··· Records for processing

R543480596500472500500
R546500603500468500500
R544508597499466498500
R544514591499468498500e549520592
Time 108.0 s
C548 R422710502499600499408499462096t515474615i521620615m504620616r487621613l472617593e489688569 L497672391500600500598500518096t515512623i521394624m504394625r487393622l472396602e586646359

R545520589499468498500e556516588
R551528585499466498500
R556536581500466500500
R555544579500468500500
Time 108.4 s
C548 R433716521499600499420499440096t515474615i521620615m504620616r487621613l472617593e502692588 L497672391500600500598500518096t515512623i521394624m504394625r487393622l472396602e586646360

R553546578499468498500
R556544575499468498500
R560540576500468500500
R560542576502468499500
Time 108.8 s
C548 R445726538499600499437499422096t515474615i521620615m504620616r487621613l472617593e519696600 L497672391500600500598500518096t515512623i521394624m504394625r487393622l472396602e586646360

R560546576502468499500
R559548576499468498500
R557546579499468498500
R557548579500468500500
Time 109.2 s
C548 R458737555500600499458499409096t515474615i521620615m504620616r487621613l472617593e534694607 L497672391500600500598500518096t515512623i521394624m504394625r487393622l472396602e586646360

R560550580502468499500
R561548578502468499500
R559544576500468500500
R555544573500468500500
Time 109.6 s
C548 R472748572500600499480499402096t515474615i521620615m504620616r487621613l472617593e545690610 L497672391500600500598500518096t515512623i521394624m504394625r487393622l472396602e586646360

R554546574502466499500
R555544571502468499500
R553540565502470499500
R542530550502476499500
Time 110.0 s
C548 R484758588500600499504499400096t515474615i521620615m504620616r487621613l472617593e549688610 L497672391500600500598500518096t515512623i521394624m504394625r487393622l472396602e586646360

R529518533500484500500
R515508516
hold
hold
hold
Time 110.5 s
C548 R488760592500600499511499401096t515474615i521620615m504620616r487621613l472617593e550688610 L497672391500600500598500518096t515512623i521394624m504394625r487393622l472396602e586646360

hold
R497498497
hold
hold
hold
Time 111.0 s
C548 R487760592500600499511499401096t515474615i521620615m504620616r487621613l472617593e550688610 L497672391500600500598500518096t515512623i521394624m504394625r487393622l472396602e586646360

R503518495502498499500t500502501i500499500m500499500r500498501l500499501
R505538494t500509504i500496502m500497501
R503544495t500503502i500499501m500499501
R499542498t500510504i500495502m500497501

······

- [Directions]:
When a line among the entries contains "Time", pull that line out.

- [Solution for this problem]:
Time 108.0 s
Time 108.4 s
Time 108.8 s
Time 109.2 s
Time 109.6 s
Time 110.0 s
Time 110.5 s
Time 111.0 s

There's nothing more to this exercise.